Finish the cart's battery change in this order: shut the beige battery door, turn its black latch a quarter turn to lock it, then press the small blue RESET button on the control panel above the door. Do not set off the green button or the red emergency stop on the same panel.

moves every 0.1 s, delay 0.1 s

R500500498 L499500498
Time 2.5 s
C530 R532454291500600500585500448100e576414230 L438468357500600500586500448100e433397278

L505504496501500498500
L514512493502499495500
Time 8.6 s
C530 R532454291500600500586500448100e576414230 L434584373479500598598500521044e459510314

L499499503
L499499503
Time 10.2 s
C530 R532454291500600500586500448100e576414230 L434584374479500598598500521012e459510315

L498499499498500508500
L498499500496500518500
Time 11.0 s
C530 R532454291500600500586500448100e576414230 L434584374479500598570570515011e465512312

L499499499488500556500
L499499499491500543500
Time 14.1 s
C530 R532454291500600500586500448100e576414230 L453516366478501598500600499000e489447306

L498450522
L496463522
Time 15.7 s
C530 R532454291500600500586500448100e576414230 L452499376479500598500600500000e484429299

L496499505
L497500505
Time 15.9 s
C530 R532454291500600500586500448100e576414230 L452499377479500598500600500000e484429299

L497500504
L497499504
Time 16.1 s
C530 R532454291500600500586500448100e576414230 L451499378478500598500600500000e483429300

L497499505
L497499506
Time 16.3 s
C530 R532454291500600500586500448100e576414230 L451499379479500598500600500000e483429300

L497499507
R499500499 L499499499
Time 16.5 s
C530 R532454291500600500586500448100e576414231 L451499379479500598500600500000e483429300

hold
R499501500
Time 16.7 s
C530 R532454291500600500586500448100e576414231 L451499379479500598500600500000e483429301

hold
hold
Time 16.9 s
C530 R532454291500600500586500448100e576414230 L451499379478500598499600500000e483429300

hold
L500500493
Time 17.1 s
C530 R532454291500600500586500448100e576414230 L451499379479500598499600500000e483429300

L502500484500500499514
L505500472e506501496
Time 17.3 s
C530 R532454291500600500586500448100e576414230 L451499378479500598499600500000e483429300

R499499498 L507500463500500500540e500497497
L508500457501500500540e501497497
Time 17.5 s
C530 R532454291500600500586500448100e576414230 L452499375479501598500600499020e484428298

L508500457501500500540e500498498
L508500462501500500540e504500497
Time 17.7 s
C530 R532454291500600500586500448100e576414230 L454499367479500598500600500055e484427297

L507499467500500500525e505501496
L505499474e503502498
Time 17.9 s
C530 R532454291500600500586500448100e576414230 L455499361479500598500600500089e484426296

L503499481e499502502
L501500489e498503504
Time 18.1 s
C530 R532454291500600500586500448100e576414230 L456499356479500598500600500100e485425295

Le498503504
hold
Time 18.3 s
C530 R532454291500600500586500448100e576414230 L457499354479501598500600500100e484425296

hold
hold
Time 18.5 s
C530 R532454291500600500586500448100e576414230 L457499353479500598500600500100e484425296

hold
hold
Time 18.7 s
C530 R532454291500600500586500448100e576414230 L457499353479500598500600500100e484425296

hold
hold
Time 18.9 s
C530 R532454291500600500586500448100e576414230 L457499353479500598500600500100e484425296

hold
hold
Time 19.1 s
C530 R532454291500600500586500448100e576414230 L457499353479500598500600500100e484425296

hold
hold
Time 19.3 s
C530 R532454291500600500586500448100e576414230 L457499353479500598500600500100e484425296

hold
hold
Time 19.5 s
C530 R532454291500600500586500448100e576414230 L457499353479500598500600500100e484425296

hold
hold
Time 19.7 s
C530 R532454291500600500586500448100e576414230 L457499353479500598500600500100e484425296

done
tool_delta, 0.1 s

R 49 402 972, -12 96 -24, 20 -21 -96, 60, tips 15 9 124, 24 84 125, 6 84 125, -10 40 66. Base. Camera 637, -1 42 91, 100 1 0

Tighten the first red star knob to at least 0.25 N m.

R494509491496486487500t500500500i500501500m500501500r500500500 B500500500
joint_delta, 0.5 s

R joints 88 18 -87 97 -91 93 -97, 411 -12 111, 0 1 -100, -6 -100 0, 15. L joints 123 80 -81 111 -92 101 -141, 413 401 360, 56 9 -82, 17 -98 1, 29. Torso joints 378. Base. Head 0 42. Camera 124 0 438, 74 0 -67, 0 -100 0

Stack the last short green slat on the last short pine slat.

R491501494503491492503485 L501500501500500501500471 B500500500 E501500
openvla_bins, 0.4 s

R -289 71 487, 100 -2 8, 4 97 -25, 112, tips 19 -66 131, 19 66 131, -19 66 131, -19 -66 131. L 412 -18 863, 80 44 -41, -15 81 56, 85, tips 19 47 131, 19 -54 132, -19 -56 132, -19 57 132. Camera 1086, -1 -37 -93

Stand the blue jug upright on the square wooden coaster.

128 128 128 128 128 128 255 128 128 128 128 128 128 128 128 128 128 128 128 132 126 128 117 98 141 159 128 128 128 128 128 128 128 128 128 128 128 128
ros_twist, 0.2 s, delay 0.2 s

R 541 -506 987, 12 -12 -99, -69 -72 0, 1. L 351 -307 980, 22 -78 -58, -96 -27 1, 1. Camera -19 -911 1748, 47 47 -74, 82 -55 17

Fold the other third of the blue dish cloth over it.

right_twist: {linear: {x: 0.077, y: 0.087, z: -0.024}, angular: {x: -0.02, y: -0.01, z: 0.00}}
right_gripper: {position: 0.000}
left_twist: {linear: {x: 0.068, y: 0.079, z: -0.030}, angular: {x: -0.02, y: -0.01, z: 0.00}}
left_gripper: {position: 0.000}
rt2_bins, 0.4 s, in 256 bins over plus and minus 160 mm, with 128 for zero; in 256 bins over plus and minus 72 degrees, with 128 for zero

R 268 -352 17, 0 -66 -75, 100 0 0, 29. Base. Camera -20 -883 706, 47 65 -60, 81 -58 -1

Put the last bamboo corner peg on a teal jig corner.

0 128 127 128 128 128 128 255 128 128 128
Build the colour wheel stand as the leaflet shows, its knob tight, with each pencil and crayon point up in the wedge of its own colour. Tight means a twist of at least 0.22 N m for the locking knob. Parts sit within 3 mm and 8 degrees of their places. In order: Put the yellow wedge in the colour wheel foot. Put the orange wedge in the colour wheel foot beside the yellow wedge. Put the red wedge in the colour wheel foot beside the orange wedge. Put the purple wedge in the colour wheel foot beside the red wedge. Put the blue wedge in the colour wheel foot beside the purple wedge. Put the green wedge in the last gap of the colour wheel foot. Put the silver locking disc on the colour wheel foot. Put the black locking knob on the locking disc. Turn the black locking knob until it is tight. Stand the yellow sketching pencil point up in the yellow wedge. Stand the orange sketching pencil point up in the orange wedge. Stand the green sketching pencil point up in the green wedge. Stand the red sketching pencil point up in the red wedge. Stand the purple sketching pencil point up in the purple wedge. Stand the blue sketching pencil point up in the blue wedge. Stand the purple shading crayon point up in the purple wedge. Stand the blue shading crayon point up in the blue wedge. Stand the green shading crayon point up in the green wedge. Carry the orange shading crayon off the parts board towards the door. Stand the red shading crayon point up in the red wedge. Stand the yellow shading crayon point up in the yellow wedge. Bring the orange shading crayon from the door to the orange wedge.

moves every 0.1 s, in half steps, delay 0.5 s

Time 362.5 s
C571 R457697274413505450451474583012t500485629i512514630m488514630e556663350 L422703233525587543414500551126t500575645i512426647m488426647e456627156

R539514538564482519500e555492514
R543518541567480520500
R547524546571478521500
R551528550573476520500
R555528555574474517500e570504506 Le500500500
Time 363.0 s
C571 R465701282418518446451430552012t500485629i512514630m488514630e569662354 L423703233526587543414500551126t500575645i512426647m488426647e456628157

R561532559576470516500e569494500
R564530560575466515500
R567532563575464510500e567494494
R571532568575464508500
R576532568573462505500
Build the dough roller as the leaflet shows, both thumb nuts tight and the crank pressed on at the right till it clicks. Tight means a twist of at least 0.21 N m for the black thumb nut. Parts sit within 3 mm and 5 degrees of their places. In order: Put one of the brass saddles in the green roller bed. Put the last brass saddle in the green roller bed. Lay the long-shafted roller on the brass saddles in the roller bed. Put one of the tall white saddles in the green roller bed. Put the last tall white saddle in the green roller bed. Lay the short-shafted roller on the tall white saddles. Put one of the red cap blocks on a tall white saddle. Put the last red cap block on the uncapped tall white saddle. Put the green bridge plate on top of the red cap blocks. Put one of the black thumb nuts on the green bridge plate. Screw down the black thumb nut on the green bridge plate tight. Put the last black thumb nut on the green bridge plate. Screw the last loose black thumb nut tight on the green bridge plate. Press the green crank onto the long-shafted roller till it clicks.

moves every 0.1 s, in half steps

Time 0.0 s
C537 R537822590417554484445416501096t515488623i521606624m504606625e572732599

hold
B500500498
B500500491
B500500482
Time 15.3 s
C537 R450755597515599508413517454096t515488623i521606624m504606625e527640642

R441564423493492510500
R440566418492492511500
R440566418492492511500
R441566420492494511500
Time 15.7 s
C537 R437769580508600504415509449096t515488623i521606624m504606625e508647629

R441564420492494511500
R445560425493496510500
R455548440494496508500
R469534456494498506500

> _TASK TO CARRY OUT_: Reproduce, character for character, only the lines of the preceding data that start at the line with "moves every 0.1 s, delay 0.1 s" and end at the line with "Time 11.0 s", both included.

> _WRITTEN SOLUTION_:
moves every 0.1 s, delay 0.1 s

R500500498 L499500498
Time 2.5 s
C530 R532454291500600500585500448100e576414230 L438468357500600500586500448100e433397278

L505504496501500498500
L514512493502499495500
Time 8.6 s
C530 R532454291500600500586500448100e576414230 L434584373479500598598500521044e459510314

L499499503
L499499503
Time 10.2 s
C530 R532454291500600500586500448100e576414230 L434584374479500598598500521012e459510315

L498499499498500508500
L498499500496500518500
Time 11.0 s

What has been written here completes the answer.